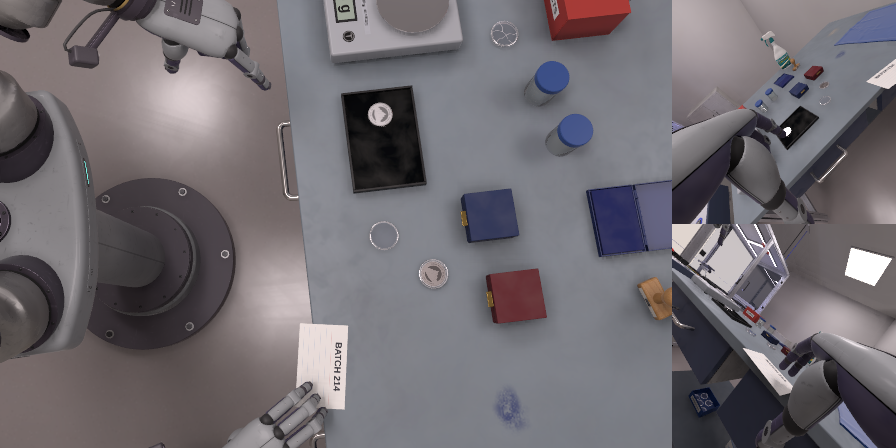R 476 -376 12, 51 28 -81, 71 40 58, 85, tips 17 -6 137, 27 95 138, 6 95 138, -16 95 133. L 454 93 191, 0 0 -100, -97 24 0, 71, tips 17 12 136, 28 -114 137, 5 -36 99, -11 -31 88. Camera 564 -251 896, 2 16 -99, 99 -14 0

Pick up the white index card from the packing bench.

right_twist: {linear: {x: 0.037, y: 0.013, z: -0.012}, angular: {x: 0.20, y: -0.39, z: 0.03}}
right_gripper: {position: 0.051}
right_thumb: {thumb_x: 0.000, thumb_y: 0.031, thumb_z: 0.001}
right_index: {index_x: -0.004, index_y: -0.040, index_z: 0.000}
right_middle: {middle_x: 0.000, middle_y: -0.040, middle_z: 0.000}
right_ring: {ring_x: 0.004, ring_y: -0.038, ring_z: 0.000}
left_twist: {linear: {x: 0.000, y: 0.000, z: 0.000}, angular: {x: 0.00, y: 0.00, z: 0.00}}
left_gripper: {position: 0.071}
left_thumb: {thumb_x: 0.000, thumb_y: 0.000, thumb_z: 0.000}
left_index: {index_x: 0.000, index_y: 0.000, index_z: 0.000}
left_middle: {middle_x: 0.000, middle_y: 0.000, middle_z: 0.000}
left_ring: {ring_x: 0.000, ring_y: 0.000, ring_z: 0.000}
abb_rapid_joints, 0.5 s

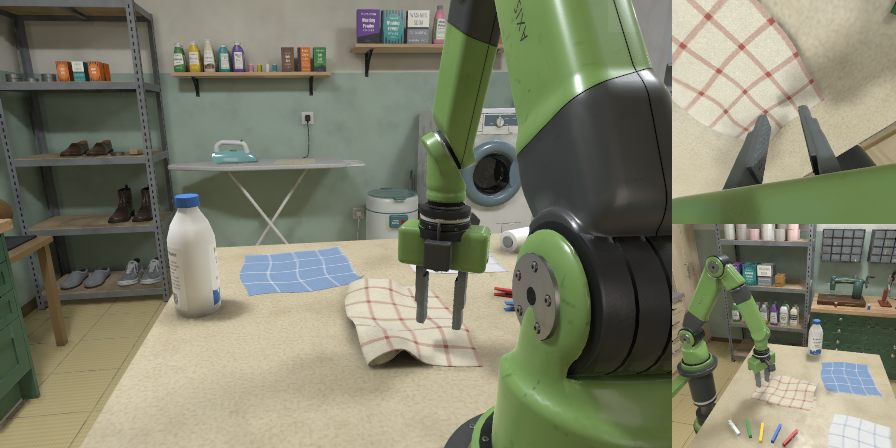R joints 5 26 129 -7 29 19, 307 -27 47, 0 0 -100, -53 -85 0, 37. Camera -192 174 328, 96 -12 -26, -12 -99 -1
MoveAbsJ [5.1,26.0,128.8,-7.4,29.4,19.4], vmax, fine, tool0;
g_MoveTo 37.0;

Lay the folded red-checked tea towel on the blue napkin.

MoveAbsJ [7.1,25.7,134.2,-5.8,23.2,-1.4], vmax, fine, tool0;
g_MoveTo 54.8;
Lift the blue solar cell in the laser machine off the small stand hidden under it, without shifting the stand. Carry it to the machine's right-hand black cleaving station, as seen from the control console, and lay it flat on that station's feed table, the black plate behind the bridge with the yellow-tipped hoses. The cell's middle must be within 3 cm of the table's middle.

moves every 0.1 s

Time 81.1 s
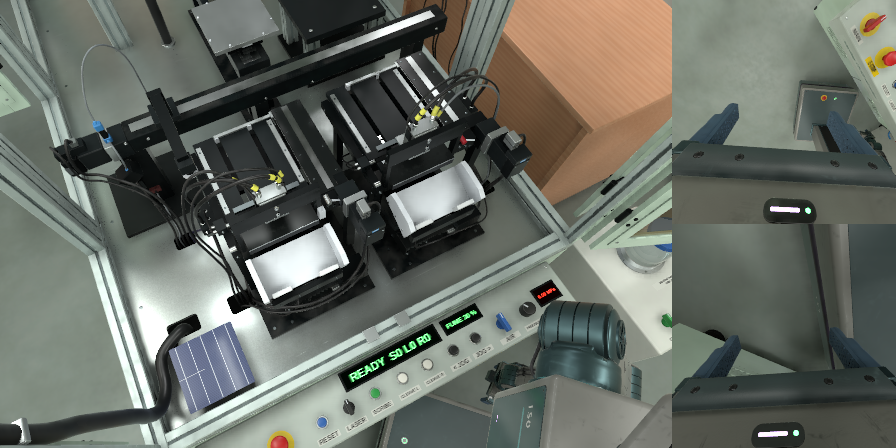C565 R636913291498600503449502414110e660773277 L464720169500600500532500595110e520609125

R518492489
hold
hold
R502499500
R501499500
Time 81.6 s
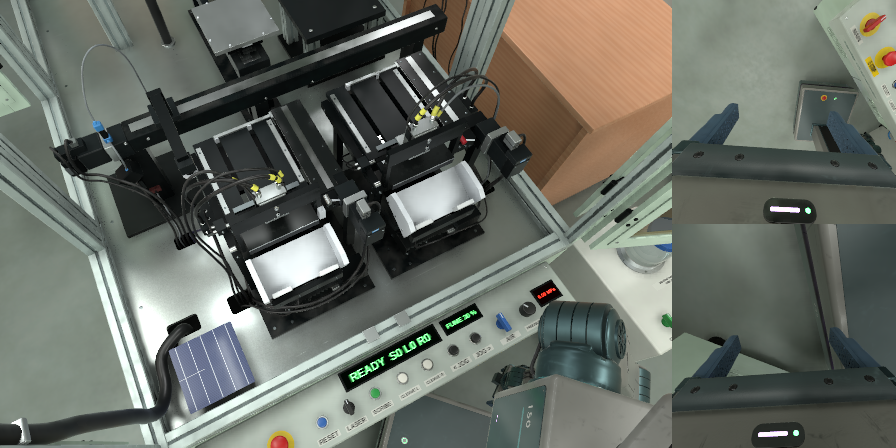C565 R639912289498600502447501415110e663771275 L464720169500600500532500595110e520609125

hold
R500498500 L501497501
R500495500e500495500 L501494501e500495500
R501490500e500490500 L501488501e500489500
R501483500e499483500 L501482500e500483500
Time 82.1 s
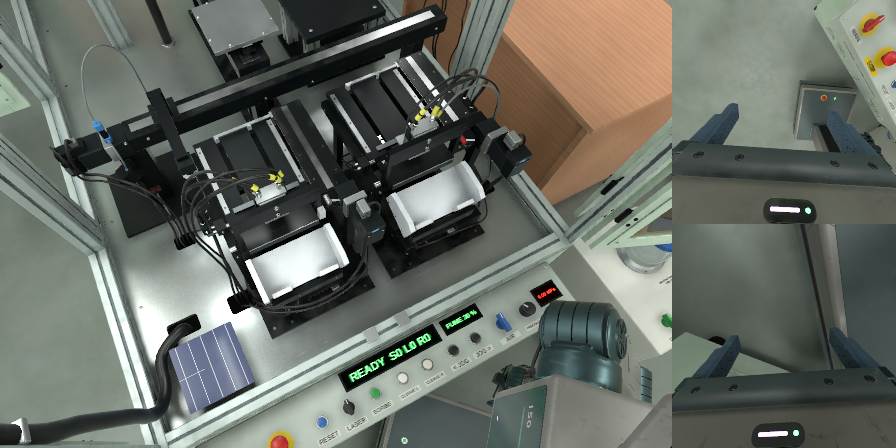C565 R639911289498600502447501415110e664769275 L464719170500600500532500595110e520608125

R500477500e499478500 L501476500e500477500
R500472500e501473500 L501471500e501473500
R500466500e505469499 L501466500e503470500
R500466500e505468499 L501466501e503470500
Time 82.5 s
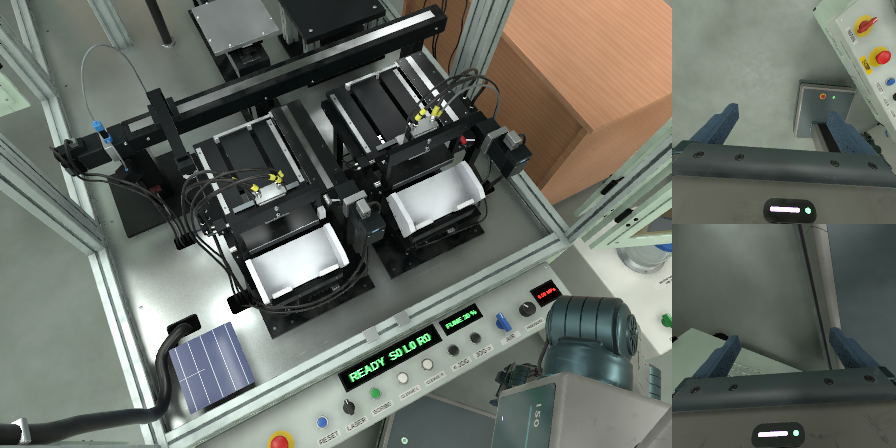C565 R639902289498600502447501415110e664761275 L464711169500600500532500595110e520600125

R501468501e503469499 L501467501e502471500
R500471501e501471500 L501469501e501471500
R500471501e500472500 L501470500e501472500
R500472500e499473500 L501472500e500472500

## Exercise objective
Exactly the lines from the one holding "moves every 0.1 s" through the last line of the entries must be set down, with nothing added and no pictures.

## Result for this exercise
moves every 0.1 s

Time 81.1 s
C565 R636913291498600503449502414110e660773277 L464720169500600500532500595110e520609125

R518492489
hold
hold
R502499500
R501499500
Time 81.6 s
C565 R639912289498600502447501415110e663771275 L464720169500600500532500595110e520609125

hold
R500498500 L501497501
R500495500e500495500 L501494501e500495500
R501490500e500490500 L501488501e500489500
R501483500e499483500 L501482500e500483500
Time 82.1 s
C565 R639911289498600502447501415110e664769275 L464719170500600500532500595110e520608125

R500477500e499478500 L501476500e500477500
R500472500e501473500 L501471500e501473500
R500466500e505469499 L501466500e503470500
R500466500e505468499 L501466501e503470500
Time 82.5 s
C565 R639902289498600502447501415110e664761275 L464711169500600500532500595110e520600125

R501468501e503469499 L501467501e502471500
R500471501e501471500 L501469501e501471500
R500471501e500472500 L501470500e501472500
R500472500e499473500 L501472500e500472500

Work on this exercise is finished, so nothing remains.